Why is practising relationships key to transforming our communities and supporting a healthier future?
By Rachel Musson
What happens when you begin a day with gratitude? This is a question I’ve explored a lot over the years, both to support my own resilience in this crazy-beautiful world, and to enable more ‘humane’ spaces at work to be bringing people together.
"Share one thing you are grateful for"- is the invitation we’ve used to begin many of our workshops over the years. Folks share all sorts of things:
“My baby smiling at me this morning”
“The sunset last night”
“Having a day off from school today”
“My partner who just cooked me breakfast”
“The robin in the garden that I watched for a while this morning”
“My gran’s apple pie”…
When we come from a place of gratitude, we naturally open ourselves up to connect. Perhaps it’s the resonance of positive vibes that are being shared in a room, or the mutual appreciation of some of the things others are also grateful for – or maybe it’s just the simple act of being hopeful in a world so often telling us to be otherwise.
Last Friday, Holly Everett and I launched the Triple WellBeing Fellowship with a one-day course for educators exploring the roots of our nested crises and focusing on a healthier future of learning. We welcomed educators from right across the globe – from Fife in Scotland to Abu Dhabi in the UAE; from Leicestershire to Kampala, Uganda; from Milan to Tel-Aviv; Ontario to Bangkok and everywhere in between. And we began the day sharing all of the things we were grateful for that morning, dancing into 33 brief stories of unique humans living out their daily lives.
It is the diversity of people that turn up to our workshops that always makes the experience so rich. Last week, people came from a wide range of backgrounds, contexts and cultures and very different life-stories, but all with a shared vision of a healthier story of education.
It would have been easy to see the differences that existed amongst us, and allow these to become barriers throughout the day. What happened instead – through simple, regular invitations to share some of our humanity (e.g. “What did you do over the lunchbreak?” “What breaks your heart about the world right now?” “Tell me something you did today to be kind to yourself”) was the forming of a murmuration.

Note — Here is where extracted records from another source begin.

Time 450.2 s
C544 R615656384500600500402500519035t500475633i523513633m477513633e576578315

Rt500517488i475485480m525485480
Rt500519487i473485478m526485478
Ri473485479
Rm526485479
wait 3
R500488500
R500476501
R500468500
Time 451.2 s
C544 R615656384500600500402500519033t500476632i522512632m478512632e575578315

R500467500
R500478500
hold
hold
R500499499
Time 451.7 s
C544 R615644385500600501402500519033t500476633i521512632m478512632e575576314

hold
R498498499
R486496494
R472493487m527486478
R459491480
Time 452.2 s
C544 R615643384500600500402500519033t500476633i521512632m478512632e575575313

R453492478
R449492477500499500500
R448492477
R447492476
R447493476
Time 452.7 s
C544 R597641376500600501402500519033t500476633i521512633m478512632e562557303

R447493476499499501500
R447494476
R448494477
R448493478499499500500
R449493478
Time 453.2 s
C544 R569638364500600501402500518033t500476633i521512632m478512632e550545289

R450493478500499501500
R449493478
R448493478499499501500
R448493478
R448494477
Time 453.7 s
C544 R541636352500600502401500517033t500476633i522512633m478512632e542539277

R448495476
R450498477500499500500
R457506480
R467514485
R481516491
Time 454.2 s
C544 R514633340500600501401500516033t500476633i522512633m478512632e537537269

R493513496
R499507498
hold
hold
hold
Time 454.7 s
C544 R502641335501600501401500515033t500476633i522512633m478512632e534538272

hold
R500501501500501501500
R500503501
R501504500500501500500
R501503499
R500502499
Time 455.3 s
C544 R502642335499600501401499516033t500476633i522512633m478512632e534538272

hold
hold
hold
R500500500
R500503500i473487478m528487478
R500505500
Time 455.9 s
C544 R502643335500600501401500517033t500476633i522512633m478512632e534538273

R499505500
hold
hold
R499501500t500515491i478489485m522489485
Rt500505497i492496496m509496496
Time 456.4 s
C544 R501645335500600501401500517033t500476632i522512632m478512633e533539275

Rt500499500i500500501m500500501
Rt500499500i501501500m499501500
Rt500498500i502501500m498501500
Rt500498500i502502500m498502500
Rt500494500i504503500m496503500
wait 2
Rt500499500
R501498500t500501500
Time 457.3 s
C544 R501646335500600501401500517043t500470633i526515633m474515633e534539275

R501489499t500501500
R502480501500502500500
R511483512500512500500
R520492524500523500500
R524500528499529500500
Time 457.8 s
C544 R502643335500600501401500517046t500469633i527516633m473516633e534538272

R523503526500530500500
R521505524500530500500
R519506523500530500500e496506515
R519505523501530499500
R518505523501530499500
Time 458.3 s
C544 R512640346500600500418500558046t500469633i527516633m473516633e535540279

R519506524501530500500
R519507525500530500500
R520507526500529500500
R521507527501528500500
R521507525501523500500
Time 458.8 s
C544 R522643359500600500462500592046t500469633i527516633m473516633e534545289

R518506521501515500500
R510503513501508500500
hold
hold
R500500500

I’m so interested in the idea of ‘rehumanising’ our places and spaces, and I think this is what sits at the heart of all of our work at ThoughtBox Education. This also seemed to echo in the participants, as their feedback at the end shared appreciation for having the space to come together and explore big, complex issues with folks from across the world and to just be human together. I was asked yesterday to sum up the culture of the organisation in one word and chose ‘Relational’ for that’s what this is all about – practising relating with ourselves, with others and with nature
Today my gratitude extends to these wonderful folks who showed up with hearts and minds wide-open and helped co-create a hugely energising day.